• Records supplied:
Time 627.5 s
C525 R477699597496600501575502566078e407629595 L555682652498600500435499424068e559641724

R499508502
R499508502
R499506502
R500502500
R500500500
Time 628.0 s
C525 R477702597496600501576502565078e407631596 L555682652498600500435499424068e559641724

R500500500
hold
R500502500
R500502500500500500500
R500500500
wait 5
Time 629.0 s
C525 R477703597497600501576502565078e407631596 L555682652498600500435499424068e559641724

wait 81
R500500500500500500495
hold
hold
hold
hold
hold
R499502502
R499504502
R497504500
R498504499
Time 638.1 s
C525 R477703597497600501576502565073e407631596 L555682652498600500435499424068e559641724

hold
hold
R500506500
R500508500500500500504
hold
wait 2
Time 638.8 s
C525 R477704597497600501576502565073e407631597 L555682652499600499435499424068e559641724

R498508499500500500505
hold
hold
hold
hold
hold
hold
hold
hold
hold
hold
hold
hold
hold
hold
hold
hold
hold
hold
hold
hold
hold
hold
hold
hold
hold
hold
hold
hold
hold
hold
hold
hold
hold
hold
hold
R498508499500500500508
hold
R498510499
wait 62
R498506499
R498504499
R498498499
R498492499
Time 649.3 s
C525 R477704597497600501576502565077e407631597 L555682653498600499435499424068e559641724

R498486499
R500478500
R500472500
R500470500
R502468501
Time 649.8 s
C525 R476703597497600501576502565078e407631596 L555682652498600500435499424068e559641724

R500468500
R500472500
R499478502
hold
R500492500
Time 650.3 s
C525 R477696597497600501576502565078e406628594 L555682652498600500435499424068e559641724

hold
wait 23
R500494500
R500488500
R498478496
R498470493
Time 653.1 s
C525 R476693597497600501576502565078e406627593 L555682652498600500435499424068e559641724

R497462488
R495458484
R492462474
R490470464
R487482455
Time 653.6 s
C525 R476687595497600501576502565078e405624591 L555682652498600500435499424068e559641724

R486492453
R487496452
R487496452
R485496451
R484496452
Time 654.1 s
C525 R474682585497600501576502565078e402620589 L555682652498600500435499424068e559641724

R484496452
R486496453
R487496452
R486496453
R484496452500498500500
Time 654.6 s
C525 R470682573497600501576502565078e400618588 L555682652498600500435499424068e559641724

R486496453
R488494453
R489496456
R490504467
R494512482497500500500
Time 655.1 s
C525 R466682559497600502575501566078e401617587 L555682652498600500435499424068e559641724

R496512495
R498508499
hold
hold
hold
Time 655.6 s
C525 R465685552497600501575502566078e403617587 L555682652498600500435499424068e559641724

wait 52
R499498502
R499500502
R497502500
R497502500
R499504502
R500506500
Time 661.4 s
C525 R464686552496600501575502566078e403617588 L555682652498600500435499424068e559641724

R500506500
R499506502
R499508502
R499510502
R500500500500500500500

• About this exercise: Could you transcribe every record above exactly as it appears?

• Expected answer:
Time 627.5 s
C525 R477699597496600501575502566078e407629595 L555682652498600500435499424068e559641724

R499508502
R499508502
R499506502
R500502500
R500500500
Time 628.0 s
C525 R477702597496600501576502565078e407631596 L555682652498600500435499424068e559641724

R500500500
hold
R500502500
R500502500500500500500
R500500500
wait 5
Time 629.0 s
C525 R477703597497600501576502565078e407631596 L555682652498600500435499424068e559641724

wait 81
R500500500500500500495
hold
hold
hold
hold
hold
R499502502
R499504502
R497504500
R498504499
Time 638.1 s
C525 R477703597497600501576502565073e407631596 L555682652498600500435499424068e559641724

hold
hold
R500506500
R500508500500500500504
hold
wait 2
Time 638.8 s
C525 R477704597497600501576502565073e407631597 L555682652499600499435499424068e559641724

R498508499500500500505
hold
hold
hold
hold
hold
hold
hold
hold
hold
hold
hold
hold
hold
hold
hold
hold
hold
hold
hold
hold
hold
hold
hold
hold
hold
hold
hold
hold
hold
hold
hold
hold
hold
hold
hold
R498508499500500500508
hold
R498510499
wait 62
R498506499
R498504499
R498498499
R498492499
Time 649.3 s
C525 R477704597497600501576502565077e407631597 L555682653498600499435499424068e559641724

R498486499
R500478500
R500472500
R500470500
R502468501
Time 649.8 s
C525 R476703597497600501576502565078e407631596 L555682652498600500435499424068e559641724

R500468500
R500472500
R499478502
hold
R500492500
Time 650.3 s
C525 R477696597497600501576502565078e406628594 L555682652498600500435499424068e559641724

hold
wait 23
R500494500
R500488500
R498478496
R498470493
Time 653.1 s
C525 R476693597497600501576502565078e406627593 L555682652498600500435499424068e559641724

R497462488
R495458484
R492462474
R490470464
R487482455
Time 653.6 s
C525 R476687595497600501576502565078e405624591 L555682652498600500435499424068e559641724

R486492453
R487496452
R487496452
R485496451
R484496452
Time 654.1 s
C525 R474682585497600501576502565078e402620589 L555682652498600500435499424068e559641724

R484496452
R486496453
R487496452
R486496453
R484496452500498500500
Time 654.6 s
C525 R470682573497600501576502565078e400618588 L555682652498600500435499424068e559641724

R486496453
R488494453
R489496456
R490504467
R494512482497500500500
Time 655.1 s
C525 R466682559497600502575501566078e401617587 L555682652498600500435499424068e559641724

R496512495
R498508499
hold
hold
hold
Time 655.6 s
C525 R465685552497600501575502566078e403617587 L555682652498600500435499424068e559641724

wait 52
R499498502
R499500502
R497502500
R497502500
R499504502
R500506500
Time 661.4 s
C525 R464686552496600501575502566078e403617588 L555682652498600500435499424068e559641724

R500506500
R499506502
R499508502
R499510502
R500500500500500500500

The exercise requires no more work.